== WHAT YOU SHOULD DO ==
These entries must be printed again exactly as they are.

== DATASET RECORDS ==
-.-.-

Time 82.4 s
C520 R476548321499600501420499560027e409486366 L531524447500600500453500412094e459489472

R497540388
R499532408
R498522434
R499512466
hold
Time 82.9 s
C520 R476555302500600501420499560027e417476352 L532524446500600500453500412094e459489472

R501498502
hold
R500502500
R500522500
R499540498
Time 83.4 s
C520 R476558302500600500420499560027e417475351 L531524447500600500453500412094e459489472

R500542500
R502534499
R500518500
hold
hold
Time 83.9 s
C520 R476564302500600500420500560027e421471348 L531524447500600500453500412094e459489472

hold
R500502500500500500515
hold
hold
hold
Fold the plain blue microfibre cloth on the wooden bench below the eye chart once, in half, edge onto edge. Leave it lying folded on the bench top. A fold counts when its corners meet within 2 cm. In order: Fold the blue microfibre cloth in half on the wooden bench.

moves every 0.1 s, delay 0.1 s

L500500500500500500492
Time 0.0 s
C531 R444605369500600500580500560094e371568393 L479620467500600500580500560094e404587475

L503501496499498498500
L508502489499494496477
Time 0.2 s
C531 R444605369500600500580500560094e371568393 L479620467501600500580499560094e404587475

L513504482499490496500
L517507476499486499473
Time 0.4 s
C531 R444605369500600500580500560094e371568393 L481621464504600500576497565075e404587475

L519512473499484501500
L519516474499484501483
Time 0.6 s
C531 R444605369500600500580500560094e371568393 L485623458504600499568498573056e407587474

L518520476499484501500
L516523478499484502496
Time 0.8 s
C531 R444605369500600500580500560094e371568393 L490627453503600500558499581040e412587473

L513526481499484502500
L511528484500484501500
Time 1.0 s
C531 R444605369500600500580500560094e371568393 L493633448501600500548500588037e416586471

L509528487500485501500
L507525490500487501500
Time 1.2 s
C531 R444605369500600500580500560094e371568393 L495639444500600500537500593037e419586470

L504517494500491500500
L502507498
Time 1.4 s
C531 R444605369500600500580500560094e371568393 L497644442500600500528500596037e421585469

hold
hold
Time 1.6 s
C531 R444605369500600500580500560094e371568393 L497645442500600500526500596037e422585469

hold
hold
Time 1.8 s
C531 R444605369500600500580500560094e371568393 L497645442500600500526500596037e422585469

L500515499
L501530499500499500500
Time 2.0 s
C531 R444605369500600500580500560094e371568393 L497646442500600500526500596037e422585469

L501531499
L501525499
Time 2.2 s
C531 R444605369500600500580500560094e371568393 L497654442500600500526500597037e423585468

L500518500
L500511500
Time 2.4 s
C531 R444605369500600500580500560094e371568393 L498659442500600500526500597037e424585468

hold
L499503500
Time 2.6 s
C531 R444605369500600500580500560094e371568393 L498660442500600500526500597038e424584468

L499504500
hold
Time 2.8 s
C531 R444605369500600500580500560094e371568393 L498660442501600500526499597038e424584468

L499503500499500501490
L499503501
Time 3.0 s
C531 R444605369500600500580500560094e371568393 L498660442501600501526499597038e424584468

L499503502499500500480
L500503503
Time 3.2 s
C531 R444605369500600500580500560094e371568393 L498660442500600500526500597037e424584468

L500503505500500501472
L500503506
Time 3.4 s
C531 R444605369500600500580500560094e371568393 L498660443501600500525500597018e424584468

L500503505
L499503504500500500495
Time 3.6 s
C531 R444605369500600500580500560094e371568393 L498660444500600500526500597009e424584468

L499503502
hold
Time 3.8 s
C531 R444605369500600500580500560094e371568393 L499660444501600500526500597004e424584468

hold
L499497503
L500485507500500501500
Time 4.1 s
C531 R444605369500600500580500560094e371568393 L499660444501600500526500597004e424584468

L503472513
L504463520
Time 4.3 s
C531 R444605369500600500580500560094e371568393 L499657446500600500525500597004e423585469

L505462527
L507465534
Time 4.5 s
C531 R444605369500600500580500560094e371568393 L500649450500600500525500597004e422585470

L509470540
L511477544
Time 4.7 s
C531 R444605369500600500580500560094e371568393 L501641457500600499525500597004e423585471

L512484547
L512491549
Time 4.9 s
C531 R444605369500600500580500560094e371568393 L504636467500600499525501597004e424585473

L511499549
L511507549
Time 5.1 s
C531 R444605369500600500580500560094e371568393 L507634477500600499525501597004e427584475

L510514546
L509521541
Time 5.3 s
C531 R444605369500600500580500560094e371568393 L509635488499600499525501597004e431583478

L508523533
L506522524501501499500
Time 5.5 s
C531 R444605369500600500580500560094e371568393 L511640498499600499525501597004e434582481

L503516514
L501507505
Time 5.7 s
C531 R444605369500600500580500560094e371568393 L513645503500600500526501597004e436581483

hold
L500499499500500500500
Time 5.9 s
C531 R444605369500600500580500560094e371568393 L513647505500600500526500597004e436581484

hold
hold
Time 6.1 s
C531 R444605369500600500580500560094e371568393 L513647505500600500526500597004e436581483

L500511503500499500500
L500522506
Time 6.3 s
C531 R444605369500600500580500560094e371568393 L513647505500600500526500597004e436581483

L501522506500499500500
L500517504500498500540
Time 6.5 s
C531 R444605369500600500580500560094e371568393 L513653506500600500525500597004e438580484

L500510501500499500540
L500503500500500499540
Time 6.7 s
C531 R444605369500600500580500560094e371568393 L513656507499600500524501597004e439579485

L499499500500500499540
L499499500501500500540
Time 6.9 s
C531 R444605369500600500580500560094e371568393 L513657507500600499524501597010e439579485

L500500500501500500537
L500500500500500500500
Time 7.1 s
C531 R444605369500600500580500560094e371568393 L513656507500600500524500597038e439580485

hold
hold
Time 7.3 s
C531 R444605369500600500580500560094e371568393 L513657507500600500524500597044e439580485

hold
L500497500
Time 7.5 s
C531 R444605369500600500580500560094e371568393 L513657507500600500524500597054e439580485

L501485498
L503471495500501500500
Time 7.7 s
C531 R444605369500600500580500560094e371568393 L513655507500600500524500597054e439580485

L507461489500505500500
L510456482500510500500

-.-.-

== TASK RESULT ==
Time 82.4 s
C520 R476548321499600501420499560027e409486366 L531524447500600500453500412094e459489472

R497540388
R499532408
R498522434
R499512466
hold
Time 82.9 s
C520 R476555302500600501420499560027e417476352 L532524446500600500453500412094e459489472

R501498502
hold
R500502500
R500522500
R499540498
Time 83.4 s
C520 R476558302500600500420499560027e417475351 L531524447500600500453500412094e459489472

R500542500
R502534499
R500518500
hold
hold
Time 83.9 s
C520 R476564302500600500420500560027e421471348 L531524447500600500453500412094e459489472

hold
R500502500500500500515
hold
hold
hold
Fold the plain blue microfibre cloth on the wooden bench below the eye chart once, in half, edge onto edge. Leave it lying folded on the bench top. A fold counts when its corners meet within 2 cm. In order: Fold the blue microfibre cloth in half on the wooden bench.

moves every 0.1 s, delay 0.1 s

L500500500500500500492
Time 0.0 s
C531 R444605369500600500580500560094e371568393 L479620467500600500580500560094e404587475

L503501496499498498500
L508502489499494496477
Time 0.2 s
C531 R444605369500600500580500560094e371568393 L479620467501600500580499560094e404587475

L513504482499490496500
L517507476499486499473
Time 0.4 s
C531 R444605369500600500580500560094e371568393 L481621464504600500576497565075e404587475

L519512473499484501500
L519516474499484501483
Time 0.6 s
C531 R444605369500600500580500560094e371568393 L485623458504600499568498573056e407587474

L518520476499484501500
L516523478499484502496
Time 0.8 s
C531 R444605369500600500580500560094e371568393 L490627453503600500558499581040e412587473

L513526481499484502500
L511528484500484501500
Time 1.0 s
C531 R444605369500600500580500560094e371568393 L493633448501600500548500588037e416586471

L509528487500485501500
L507525490500487501500
Time 1.2 s
C531 R444605369500600500580500560094e371568393 L495639444500600500537500593037e419586470

L504517494500491500500
L502507498
Time 1.4 s
C531 R444605369500600500580500560094e371568393 L497644442500600500528500596037e421585469

hold
hold
Time 1.6 s
C531 R444605369500600500580500560094e371568393 L497645442500600500526500596037e422585469

hold
hold
Time 1.8 s
C531 R444605369500600500580500560094e371568393 L497645442500600500526500596037e422585469

L500515499
L501530499500499500500
Time 2.0 s
C531 R444605369500600500580500560094e371568393 L497646442500600500526500596037e422585469

L501531499
L501525499
Time 2.2 s
C531 R444605369500600500580500560094e371568393 L497654442500600500526500597037e423585468

L500518500
L500511500
Time 2.4 s
C531 R444605369500600500580500560094e371568393 L498659442500600500526500597037e424585468

hold
L499503500
Time 2.6 s
C531 R444605369500600500580500560094e371568393 L498660442500600500526500597038e424584468

L499504500
hold
Time 2.8 s
C531 R444605369500600500580500560094e371568393 L498660442501600500526499597038e424584468

L499503500499500501490
L499503501
Time 3.0 s
C531 R444605369500600500580500560094e371568393 L498660442501600501526499597038e424584468

L499503502499500500480
L500503503
Time 3.2 s
C531 R444605369500600500580500560094e371568393 L498660442500600500526500597037e424584468

L500503505500500501472
L500503506
Time 3.4 s
C531 R444605369500600500580500560094e371568393 L498660443501600500525500597018e424584468

L500503505
L499503504500500500495
Time 3.6 s
C531 R444605369500600500580500560094e371568393 L498660444500600500526500597009e424584468

L499503502
hold
Time 3.8 s
C531 R444605369500600500580500560094e371568393 L499660444501600500526500597004e424584468

hold
L499497503
L500485507500500501500
Time 4.1 s
C531 R444605369500600500580500560094e371568393 L499660444501600500526500597004e424584468

L503472513
L504463520
Time 4.3 s
C531 R444605369500600500580500560094e371568393 L499657446500600500525500597004e423585469

L505462527
L507465534
Time 4.5 s
C531 R444605369500600500580500560094e371568393 L500649450500600500525500597004e422585470

L509470540
L511477544
Time 4.7 s
C531 R444605369500600500580500560094e371568393 L501641457500600499525500597004e423585471

L512484547
L512491549
Time 4.9 s
C531 R444605369500600500580500560094e371568393 L504636467500600499525501597004e424585473

L511499549
L511507549
Time 5.1 s
C531 R444605369500600500580500560094e371568393 L507634477500600499525501597004e427584475

L510514546
L509521541
Time 5.3 s
C531 R444605369500600500580500560094e371568393 L509635488499600499525501597004e431583478

L508523533
L506522524501501499500
Time 5.5 s
C531 R444605369500600500580500560094e371568393 L511640498499600499525501597004e434582481

L503516514
L501507505
Time 5.7 s
C531 R444605369500600500580500560094e371568393 L513645503500600500526501597004e436581483

hold
L500499499500500500500
Time 5.9 s
C531 R444605369500600500580500560094e371568393 L513647505500600500526500597004e436581484

hold
hold
Time 6.1 s
C531 R444605369500600500580500560094e371568393 L513647505500600500526500597004e436581483

L500511503500499500500
L500522506
Time 6.3 s
C531 R444605369500600500580500560094e371568393 L513647505500600500526500597004e436581483

L501522506500499500500
L500517504500498500540
Time 6.5 s
C531 R444605369500600500580500560094e371568393 L513653506500600500525500597004e438580484

L500510501500499500540
L500503500500500499540
Time 6.7 s
C531 R444605369500600500580500560094e371568393 L513656507499600500524501597004e439579485

L499499500500500499540
L499499500501500500540
Time 6.9 s
C531 R444605369500600500580500560094e371568393 L513657507500600499524501597010e439579485

L500500500501500500537
L500500500500500500500
Time 7.1 s
C531 R444605369500600500580500560094e371568393 L513656507500600500524500597038e439580485

hold
hold
Time 7.3 s
C531 R444605369500600500580500560094e371568393 L513657507500600500524500597044e439580485

hold
L500497500
Time 7.5 s
C531 R444605369500600500580500560094e371568393 L513657507500600500524500597054e439580485

L501485498
L503471495500501500500
Time 7.7 s
C531 R444605369500600500580500560094e371568393 L513655507500600500524500597054e439580485

L507461489500505500500
L510456482500510500500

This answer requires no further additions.